If your "building something" is a dog walking business, a coaching practice, a nonprofit, or a creative pursuit - the fundamentals from Part 3 (product-market fit, validation, go-to-market) will apply directly. You can skim this part or skip to Part 3.
But if you've ever had a software idea and thought "I can't build that, I'm not a developer" - read on. The landscape has genuinely changed.
Before We Dive In: Building Isn't Just Software
Let me be clear about something: the AI tools revolution doesn't mean everyone should build software.
If your thing is opening a bakery, starting a tutoring business, becoming a consultant, or creating art - do that. Those are real ventures that create real value. They don't require AI coding tools. They require the same things they've always required: understanding your market, delivering value, finding customers, managing the work.
Maybe now's the time to start that family you've been putting off. Maybe it's the time to finally commit to volunteer work you've always wanted to do. Maybe it's time to take up painting, or start writing, or train for a marathon you've been dreaming about.
All of these are forms of building. Building a life. Building meaning. Building something that matters to you.
The process is the same regardless of what you're building: honest self-assessment, planning, taking action, iterating based on feedback. The specific tools differ - but the fundamentals don't.
What follows is about one specific set of tools for one specific type of building. It's not the only path, and it's not the right path for everyone. But for those who've had software ideas they couldn't pursue because they couldn't code - this is worth understanding.
The AI Software Building Hype (And Reality)
You've probably heard the hype: AI can build anything now. You don't need developers. Just describe what you want and the robots will create it.
Let me give you the honest version, from someone who's actually building real products this way.
ReApply and FitCheck - the platforms I've been discussing throughout these blog posts - were built by a non-developer using AI coding tools. That's not marketing spin. I don't have a computer science degree. I've never worked as a software engineer. I can't whiteboard algorithms or explain big-O notation.
What I can do: I've run technology projects for 25 years. I understand systems. I know how to break complex problems into components. I can read code well enough to understand what it's doing. And I have deep domain expertise in the problem I'm solving.
That combination, plus AI tools, was enough to build production software that real people use.
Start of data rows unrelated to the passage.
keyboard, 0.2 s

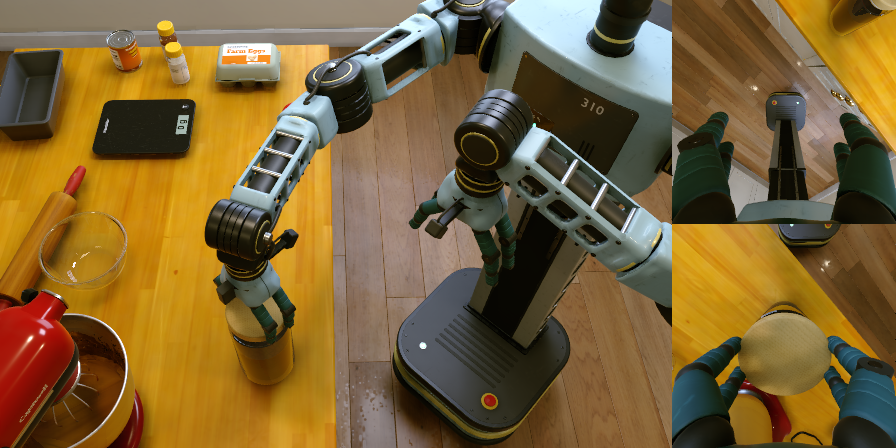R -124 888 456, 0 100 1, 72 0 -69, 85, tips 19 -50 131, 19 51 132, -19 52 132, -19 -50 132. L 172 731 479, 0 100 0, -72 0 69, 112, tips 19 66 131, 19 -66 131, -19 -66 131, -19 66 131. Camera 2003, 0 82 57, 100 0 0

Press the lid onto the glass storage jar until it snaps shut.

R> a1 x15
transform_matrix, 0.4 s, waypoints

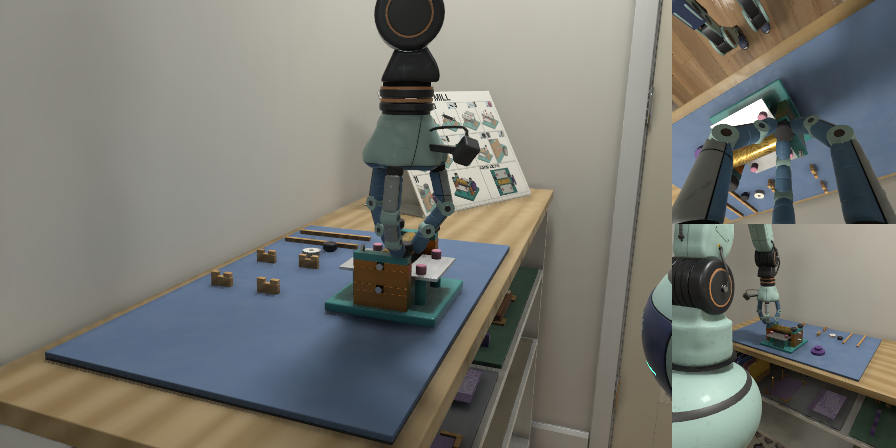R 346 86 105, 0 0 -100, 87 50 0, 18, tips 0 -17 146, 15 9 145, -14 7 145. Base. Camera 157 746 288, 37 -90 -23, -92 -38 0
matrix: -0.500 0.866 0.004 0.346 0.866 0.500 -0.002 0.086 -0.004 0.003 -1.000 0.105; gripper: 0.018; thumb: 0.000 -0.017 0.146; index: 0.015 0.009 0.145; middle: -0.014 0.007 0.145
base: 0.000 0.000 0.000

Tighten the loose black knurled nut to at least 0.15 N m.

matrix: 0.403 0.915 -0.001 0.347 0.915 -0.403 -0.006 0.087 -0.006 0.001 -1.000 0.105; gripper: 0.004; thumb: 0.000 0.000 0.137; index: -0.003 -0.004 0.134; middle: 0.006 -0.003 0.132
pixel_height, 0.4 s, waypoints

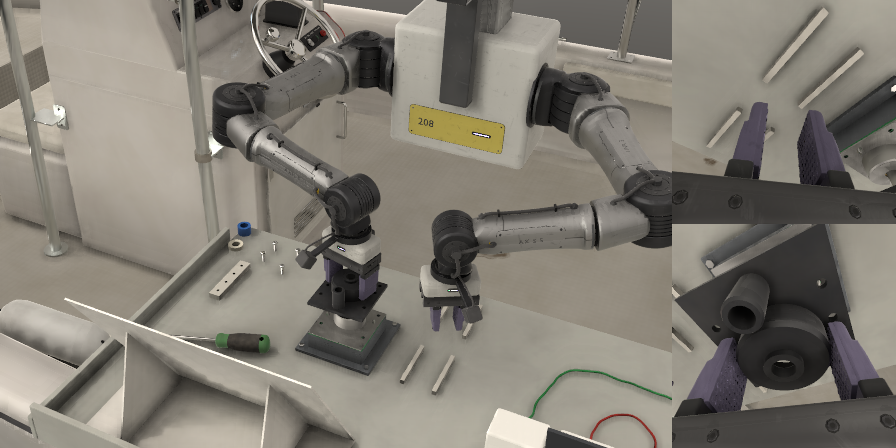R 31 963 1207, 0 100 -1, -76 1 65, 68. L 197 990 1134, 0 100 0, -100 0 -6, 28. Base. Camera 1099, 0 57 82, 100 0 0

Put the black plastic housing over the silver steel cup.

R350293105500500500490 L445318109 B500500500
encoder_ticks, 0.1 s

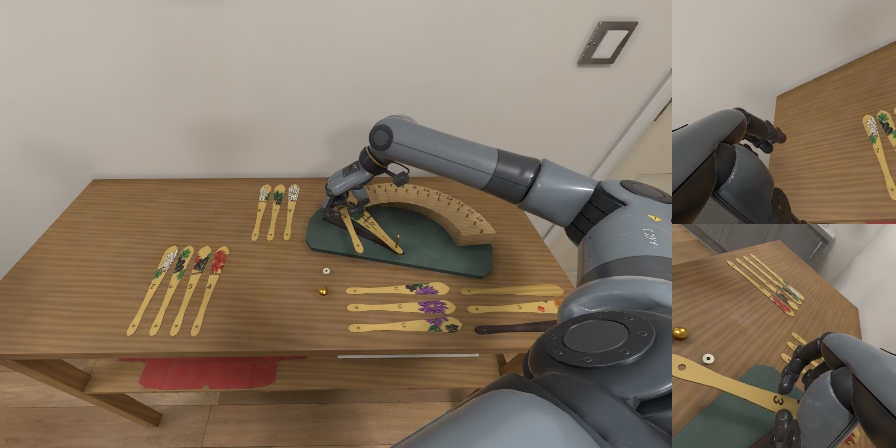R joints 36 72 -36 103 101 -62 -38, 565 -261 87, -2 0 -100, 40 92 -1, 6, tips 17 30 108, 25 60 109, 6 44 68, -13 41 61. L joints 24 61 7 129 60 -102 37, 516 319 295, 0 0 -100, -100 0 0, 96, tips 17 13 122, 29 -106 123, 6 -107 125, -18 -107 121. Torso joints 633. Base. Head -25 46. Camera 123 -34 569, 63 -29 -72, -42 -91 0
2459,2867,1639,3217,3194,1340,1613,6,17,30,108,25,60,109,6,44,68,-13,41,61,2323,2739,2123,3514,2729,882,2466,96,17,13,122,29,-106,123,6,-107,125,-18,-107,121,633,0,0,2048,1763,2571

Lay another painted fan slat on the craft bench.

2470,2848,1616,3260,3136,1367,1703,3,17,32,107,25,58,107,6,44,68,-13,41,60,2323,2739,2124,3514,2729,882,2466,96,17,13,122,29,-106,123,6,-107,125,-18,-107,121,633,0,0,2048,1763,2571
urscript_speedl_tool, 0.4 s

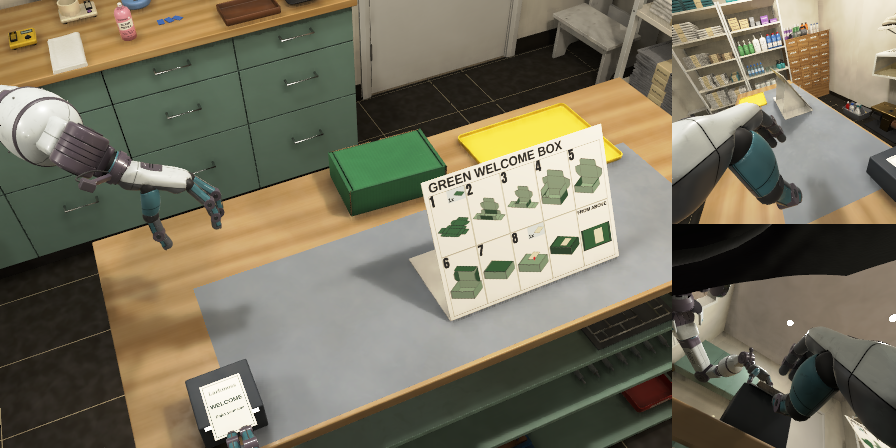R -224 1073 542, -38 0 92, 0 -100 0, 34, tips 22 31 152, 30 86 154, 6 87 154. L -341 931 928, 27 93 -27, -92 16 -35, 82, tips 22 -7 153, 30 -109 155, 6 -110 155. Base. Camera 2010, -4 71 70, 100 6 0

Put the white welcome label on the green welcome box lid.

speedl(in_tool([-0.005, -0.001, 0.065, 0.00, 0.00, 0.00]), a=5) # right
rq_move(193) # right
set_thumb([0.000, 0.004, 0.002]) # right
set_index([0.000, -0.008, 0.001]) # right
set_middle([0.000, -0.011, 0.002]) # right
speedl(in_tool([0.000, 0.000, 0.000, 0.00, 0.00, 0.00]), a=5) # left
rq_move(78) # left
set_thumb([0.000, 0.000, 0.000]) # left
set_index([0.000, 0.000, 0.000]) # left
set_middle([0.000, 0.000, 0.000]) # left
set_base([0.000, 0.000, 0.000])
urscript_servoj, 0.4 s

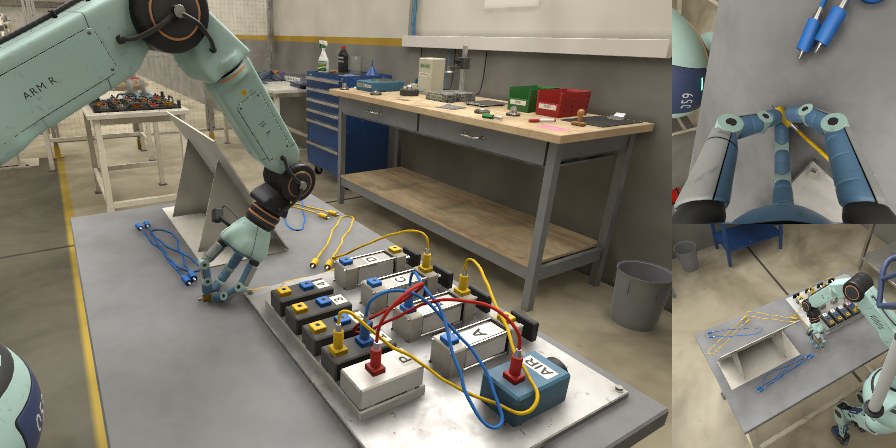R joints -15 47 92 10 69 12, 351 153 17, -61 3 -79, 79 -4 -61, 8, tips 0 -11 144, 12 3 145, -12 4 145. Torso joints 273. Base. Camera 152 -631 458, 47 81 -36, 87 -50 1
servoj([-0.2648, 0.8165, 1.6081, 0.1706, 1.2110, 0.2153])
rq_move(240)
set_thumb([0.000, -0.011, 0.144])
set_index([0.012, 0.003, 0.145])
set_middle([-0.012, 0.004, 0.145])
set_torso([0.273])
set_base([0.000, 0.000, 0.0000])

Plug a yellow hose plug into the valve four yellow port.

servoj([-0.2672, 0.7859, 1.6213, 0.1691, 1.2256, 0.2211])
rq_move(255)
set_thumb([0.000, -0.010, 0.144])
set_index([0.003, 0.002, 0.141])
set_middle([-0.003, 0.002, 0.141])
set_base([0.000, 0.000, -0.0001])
But - and this is critical - it wasn't magic. It wasn't "describe your app and watch it appear." It was something more nuanced.
What Actually Changed
Let me be precise about what AI coding tools have done, because the discourse swings between "AI replaces all developers" and "AI is just autocomplete." Neither is right.
Before AI coding tools (pre-2023):
If you had a software idea and couldn't code, your options were:
- Learn to code (months to years)
- Hire developers (expensive, communication overhead)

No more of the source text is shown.